My Homemade Granola

How I Make My Homemade Granola | Cate Renée

As someone who used to loathe even the thought of breakfast time I’m happy to report that I’ve slowly come full circle and started to enjoy it. I am a big lover of going out for breakfast with friends and family and eating a full English breakfast but that’s something I like to reserve for the weekends and special occasions. For the most part each day I eat one of two breakfasts: gluten free Weet-Bix with fresh berries and A2 light milk or this delicious and crunchy homemade granola with yoghurt and fruit.
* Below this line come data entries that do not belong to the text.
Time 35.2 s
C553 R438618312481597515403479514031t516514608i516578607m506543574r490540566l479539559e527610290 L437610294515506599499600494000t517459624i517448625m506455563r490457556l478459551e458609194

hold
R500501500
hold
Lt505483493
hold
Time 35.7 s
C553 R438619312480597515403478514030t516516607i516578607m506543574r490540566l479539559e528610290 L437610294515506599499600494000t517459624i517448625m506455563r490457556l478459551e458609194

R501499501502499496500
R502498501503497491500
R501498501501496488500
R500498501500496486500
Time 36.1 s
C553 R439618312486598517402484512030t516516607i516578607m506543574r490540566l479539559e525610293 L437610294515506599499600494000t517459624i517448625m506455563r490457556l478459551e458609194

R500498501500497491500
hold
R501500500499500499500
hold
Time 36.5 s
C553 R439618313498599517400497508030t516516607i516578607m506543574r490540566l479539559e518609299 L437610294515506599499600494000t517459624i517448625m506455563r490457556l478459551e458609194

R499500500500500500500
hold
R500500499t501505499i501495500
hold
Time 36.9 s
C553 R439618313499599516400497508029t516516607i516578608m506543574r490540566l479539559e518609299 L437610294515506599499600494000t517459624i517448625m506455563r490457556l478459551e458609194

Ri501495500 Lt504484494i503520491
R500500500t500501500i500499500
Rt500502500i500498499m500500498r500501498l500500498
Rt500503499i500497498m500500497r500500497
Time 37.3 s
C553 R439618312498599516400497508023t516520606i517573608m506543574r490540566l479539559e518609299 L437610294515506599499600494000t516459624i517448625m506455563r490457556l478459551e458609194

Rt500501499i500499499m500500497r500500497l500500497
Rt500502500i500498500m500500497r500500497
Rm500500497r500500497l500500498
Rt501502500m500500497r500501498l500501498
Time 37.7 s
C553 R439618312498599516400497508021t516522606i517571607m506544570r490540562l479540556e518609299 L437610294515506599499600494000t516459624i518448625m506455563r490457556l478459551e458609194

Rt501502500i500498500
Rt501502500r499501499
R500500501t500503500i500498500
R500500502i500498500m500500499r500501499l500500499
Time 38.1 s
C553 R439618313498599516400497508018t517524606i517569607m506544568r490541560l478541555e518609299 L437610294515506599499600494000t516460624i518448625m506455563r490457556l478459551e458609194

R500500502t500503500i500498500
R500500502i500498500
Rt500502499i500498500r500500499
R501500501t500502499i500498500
This recipe is super simple and one that doesn’t really need any instructions or guidelines to follow and it can keep for up to three months in your pantry!


1 cup rolled oats
1/2 cup shredded coconut
1/2 cup almonds
1/4 cup pecans
1/4 cup macadamias
1/4 cup walnuts
1/4 cup pepitas
1/4 cup sunflower seeds
1/4 cup cacao nibs
3 tbs rice malt syrup
1 tbs chia seeds
1 tbs flaxseeds
1 tbs organic honey
1 tbs cinnamon sugar


Preheat the oven to 160° Celsius and line a baking tray with parchment paper. Roughly chop the nuts so you’re left with some whole, some chopped, and some fine pieces. Add all the dry ingredients into a large mixing bowl and stir through until combined. Mix in wet ingredients and make sure everything is evenly coated and then pour onto baking tray and pop into the oven for 10-15 minutes or until golden. Make sure to stir mixture every couple of minutes to avoid burning granola. Remove from oven and allow to cool completely before storing into an air-tight container or jar. This can keep in the pantry for several months and is best enjoyed with Greek yoghurt and fruit or crumbled over a banana split.